David es un individuo binario. Un hombre de acción que activa los resortes de su mente como un interruptor. Obedece. No piensa, no siente. Un mutilado emocional. El perfecto soldado. El perfecto agente antidisturbios de los mossos d’esquadra. David es uno de los protagonistas de El rei borní de Marc Crehuet. Su antagonista es Ignasi, hipster bienintencionado, fóbico social y documentalista de las causas justas. En una manifestación se ven las caras. David actúa. Dispara. Ignasi pierde un ojo. Ignasi, el cineasta tuerto. Volverán a verse las caras ante un plato de cocina creativa casera.
Comedia cruel sobre las trincheras que genera la crisis.
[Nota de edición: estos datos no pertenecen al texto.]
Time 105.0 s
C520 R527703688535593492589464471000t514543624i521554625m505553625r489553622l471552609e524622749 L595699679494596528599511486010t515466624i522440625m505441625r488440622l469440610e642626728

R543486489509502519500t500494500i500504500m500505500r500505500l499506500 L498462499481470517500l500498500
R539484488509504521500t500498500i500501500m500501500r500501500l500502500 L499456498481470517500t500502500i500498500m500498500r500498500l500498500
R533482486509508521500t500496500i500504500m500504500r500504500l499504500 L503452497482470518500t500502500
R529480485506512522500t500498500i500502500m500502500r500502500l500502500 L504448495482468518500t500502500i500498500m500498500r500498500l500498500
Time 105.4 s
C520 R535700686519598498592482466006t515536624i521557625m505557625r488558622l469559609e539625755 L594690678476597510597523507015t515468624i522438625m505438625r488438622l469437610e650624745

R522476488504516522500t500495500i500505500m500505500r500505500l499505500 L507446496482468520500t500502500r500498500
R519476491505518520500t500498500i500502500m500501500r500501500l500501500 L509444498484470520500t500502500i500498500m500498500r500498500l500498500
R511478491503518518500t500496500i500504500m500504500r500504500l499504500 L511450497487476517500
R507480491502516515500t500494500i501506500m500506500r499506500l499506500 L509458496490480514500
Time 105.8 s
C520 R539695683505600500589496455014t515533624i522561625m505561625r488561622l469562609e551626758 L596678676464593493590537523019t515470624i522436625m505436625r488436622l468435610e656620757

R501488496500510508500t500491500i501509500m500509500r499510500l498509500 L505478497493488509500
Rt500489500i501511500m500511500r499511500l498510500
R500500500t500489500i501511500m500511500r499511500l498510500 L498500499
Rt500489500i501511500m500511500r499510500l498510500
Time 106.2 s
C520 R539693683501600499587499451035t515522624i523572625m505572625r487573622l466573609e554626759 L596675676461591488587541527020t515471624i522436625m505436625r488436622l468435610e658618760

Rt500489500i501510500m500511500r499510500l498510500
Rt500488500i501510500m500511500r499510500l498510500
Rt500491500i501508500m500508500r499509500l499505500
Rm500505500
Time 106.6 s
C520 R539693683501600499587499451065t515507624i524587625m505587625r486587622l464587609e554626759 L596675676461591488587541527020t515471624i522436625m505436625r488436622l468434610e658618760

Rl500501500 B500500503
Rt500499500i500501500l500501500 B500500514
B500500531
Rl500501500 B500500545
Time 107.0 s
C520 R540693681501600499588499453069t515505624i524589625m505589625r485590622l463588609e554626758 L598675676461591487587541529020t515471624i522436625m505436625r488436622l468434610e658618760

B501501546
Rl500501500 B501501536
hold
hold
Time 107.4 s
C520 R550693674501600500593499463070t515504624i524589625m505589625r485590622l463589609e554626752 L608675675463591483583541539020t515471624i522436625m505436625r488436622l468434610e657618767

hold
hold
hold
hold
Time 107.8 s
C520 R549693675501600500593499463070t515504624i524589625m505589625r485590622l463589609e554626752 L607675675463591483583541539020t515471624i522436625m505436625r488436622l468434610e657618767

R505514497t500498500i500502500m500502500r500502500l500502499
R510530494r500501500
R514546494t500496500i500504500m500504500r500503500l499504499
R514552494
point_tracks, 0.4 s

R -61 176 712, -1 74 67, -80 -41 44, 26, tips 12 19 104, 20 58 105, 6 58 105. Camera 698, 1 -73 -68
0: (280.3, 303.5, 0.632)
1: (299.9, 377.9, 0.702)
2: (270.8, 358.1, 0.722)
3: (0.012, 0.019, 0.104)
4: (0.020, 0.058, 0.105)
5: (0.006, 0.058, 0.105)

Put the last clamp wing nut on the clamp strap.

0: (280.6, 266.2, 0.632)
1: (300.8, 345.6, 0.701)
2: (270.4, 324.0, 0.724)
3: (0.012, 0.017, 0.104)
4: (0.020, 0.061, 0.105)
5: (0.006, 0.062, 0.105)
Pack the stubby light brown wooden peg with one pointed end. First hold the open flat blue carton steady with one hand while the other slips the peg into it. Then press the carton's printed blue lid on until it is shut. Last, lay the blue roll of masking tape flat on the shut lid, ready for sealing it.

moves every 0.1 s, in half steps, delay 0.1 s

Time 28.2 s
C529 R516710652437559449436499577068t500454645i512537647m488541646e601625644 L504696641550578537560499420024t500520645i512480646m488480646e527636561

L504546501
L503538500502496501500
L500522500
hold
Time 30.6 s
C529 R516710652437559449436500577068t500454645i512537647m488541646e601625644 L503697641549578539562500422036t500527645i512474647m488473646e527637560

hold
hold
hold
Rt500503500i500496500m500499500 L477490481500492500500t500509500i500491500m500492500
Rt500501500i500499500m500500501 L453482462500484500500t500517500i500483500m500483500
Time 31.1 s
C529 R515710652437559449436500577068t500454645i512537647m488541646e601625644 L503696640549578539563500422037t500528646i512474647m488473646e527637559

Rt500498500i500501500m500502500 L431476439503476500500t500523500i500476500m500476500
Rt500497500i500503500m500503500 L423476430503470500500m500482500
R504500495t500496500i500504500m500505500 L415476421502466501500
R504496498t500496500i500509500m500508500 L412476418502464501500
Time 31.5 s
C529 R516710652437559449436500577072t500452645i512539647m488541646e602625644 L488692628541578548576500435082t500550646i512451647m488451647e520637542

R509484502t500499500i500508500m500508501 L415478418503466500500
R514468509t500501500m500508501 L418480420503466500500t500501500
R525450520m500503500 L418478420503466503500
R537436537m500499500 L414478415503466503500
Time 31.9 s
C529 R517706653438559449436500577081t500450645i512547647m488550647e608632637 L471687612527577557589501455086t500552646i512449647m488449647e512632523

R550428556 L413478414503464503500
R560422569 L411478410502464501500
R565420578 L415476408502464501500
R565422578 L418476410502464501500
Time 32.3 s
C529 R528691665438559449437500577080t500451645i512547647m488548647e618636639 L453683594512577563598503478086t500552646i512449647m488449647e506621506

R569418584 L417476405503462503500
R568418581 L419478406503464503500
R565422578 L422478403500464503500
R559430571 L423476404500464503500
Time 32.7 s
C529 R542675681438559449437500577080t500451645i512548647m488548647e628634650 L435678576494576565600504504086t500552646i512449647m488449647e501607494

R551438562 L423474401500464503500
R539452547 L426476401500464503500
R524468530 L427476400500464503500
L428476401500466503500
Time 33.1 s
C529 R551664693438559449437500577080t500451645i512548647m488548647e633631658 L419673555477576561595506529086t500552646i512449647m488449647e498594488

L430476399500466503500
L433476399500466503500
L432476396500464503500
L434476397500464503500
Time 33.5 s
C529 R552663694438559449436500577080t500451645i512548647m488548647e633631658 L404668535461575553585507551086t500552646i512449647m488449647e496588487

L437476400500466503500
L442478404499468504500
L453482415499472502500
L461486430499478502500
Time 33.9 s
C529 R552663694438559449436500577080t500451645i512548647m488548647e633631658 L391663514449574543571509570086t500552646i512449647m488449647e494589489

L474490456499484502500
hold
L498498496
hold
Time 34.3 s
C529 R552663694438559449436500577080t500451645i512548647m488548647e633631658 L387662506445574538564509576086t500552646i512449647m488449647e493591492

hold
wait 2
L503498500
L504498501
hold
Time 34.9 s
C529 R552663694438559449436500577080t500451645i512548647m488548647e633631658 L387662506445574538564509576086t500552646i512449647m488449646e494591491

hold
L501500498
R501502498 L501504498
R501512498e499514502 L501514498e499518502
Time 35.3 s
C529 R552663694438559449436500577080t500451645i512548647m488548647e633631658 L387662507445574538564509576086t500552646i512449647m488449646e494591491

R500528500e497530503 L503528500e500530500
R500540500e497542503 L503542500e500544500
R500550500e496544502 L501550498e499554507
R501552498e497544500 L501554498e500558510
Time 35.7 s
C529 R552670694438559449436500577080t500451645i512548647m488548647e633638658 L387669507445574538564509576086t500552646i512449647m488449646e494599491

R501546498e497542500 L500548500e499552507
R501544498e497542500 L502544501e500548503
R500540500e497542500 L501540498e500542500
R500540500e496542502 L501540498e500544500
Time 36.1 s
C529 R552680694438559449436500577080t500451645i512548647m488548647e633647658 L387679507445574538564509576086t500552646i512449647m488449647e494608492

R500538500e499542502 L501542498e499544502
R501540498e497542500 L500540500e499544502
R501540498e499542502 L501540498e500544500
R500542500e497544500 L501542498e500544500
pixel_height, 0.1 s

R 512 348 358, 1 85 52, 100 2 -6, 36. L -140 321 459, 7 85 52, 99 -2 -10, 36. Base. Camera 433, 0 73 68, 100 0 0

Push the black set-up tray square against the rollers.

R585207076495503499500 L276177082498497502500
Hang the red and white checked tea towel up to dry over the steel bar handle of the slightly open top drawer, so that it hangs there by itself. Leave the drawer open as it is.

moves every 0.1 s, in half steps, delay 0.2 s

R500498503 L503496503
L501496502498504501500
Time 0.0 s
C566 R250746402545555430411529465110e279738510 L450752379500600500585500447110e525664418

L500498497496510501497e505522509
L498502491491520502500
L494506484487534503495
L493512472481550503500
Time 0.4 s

Crehuet provoca el máximo absurdo enfrentando dos personalidades tipo –simplificadas, ridiculizadas– en un encuentro de entrada tan intrascendente como una cena de parejas. No hay nada tan dramáticamente explosivo como una convención social manipulada por el autor omnipotente. Agitar el fango que como un denso poso impide que salga el verdadero yo de los convocados.
Esto es sólo el principio del cuento. La obra de Crehuet –otro seguro éxito de la programación de la Sala Flyhard– es un divertido experimento sobre lo que con sorpresa podemos llegar a considerar normal. Un texto sobre la banalidad como rasgo universal, también cuando se aplica a la violencia o la reafirmación ética. Parece que el autor se apunta a la teoría de que la humanidad está sumida en una imparable idiotización, abotargada por una cacofonía de palabras vaciadas de contenido, de la que no se salva nadie. Ni los buenos ni los malos.
Para eso el autor ha creado unos personajes a la medida de sus necesidades. Los usa como conejillos de indias y juega con ellos y con el público para mostrarnos que el circuito-laberinto no tiene salida. Un momento: hay una. David la encontrará. Sólo tiene que dejar de ser imbécil, aunque tenga que pagar un alto precio a cambio. Hay que esperar que llegue el sorprendente final de la función para ver la factura y ahogar la risa.
El rei borni es Ignasi, es Miki Esparbé perfecto en su papel de activista con frenillo; pero el rey de la función es Alain Hernández (David). Tiene que ser duro asumir un personaje antipático, un Dorian Gray de la estupidez, que además es conscientemente abandonado por el autor hasta dejarlo solo ante la puerta de salida. Esa soledad necesita un gran intérprete y Hernández demuestra que lo es.